Memories of Elsewhere: La Fleur en Papier doré, by Marcel Krueger

In these times when many of us are staying very close to home, we have invited Elsewhere contributors to reflect on those places that we cannot reach and yet which occupy our minds…

By Marcel Krueger

I love beer. This may sound shallow, but I guess every one of us has one of those "Save the Earth, it is the only planet with ...." items. For some it might be chocolate, for others avocados or Polish pierogi. Mine is beer, all types and colours, preferably not mass-produced. So it might not come as a surprise that I have visited the European beer nation par excellence, Belgium, often and with immense pleasure.

When it comes to brewing and culture around beer, there is no place like the slightly surrealist multinational Kingdom of Belgium with its three official languages and distinct Flemish and Wallonia identities. This small country of 11 million inhabitants and a size of 30,000 square kilometres has around 230 breweries that produce an impressive array of different beers including pale lager and ales, amber ales, lambic beers, pilsner, Trappist beers, bock, wheat beers, porters and stouts. Each brewery, often in operation for hundreds of years, comes with a distinct labelling and its own glass for the beer, like the gnomes on the labels of Brasserie d'Achouffe in the Ardennes, the distinct Art Deco lettering of the Rodenbach Brewery in Flanders and the strange small wooden gallows for the round-bottomed, hourglass-shaped receptacles for the Kwak ale brewed by the Bosteels Brewery near Brussels. On average, Belgians drink 84 liters of beer each year, which is shockingly down from around 200 liters per capita in 1900. Maybe the water quality has improved in the last 120 years.

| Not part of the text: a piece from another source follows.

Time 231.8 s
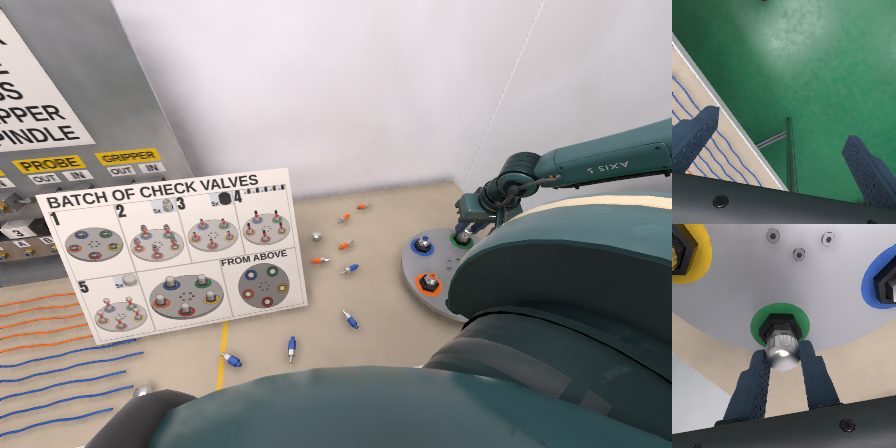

And that Belgium's other nutritional staples include artisan chocolate and the best chips in Europe I shall only mention in passing here. 

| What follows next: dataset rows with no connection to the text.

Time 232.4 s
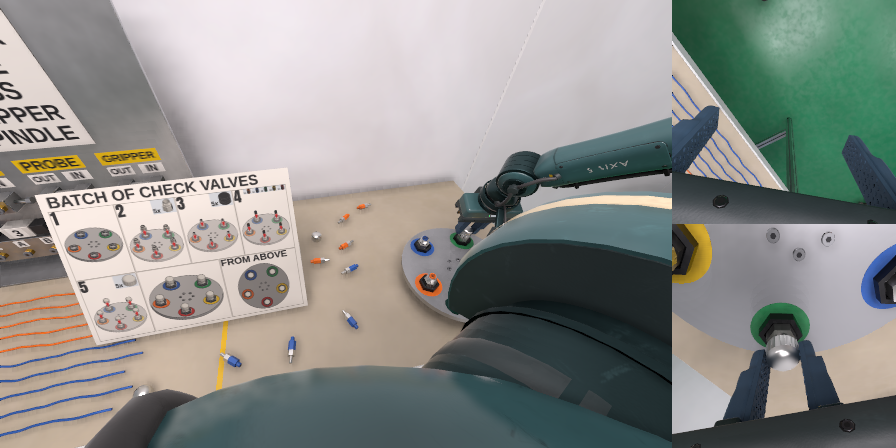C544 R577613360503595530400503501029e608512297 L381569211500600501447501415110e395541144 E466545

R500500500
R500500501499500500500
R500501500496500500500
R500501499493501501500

Fittingly, when living in Cologne, my wife and I lived in the Belgian Quarter, a lovely though gentrified neighbourhood with many 19th Gründerzeit houses lining the leafy streets and a cafe or restaurant never far. Just around the corner from our house was (and still is) the small cornership named Brunne vun Kölle (literally the ‘Fountain of Cologne’) which stocked many rare and delicious Belgian beers, especially my favourite type, the dark and sweet dubbel Trappist ale - which is these days also brewed by places not associated with the Order of Reformed Cistercians of Our Lady of La Trappe, as the Trappist order is officially called. So, after a long and exhausting day in the home office, I would often use the opportunity to stretch my legs on the approximately 450 meters that separated my house from the Brunne, and return with two or three bottles of Westmalle Dubbel or Waterloo Double Dark, brewed near Napoleon's last battlefield and with three sabre-wielding British dragoons on the label, for an appropriate apéro. It is a bit sad that, despite the excellent beers available in Ireland where I now live, Belgian beers are hard to come by here in Dundalk. Our only well-stocked independent off license closed at the end of 2018, and the only other place in town that sells Belgian beers is my local pub, the Spirit Store by the harbour - which these days is also sadly closed due to a certain global pandemic.                   

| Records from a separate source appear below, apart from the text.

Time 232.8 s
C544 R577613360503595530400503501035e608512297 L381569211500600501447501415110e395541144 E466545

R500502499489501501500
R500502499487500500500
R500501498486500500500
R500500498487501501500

A fine beer deserves a fine establishment to drink it in. While the Spirit Store is surely one of those and just around the corner from my house, right now I cannot imagine anything more pleasant than a nice Belgian alehouse to drink my Belgian ales in. I have two contestants for this. One is the Café Vlissinghe in Bruges, a tavern from 1515 that is still open to this day and with its dark wooden ceiling, bullseye window panes and massive, 17th-century fireplace is the perfect place to sit in an order a dark and sweet beer on a cold and rainy day. It can truly feel as if either D'Artgnan and Aramis or Capitan Alatriste will be entering the tavern any minute, shake off the Flanders rain from their coats and plunk their booted feet down in front to the fire. 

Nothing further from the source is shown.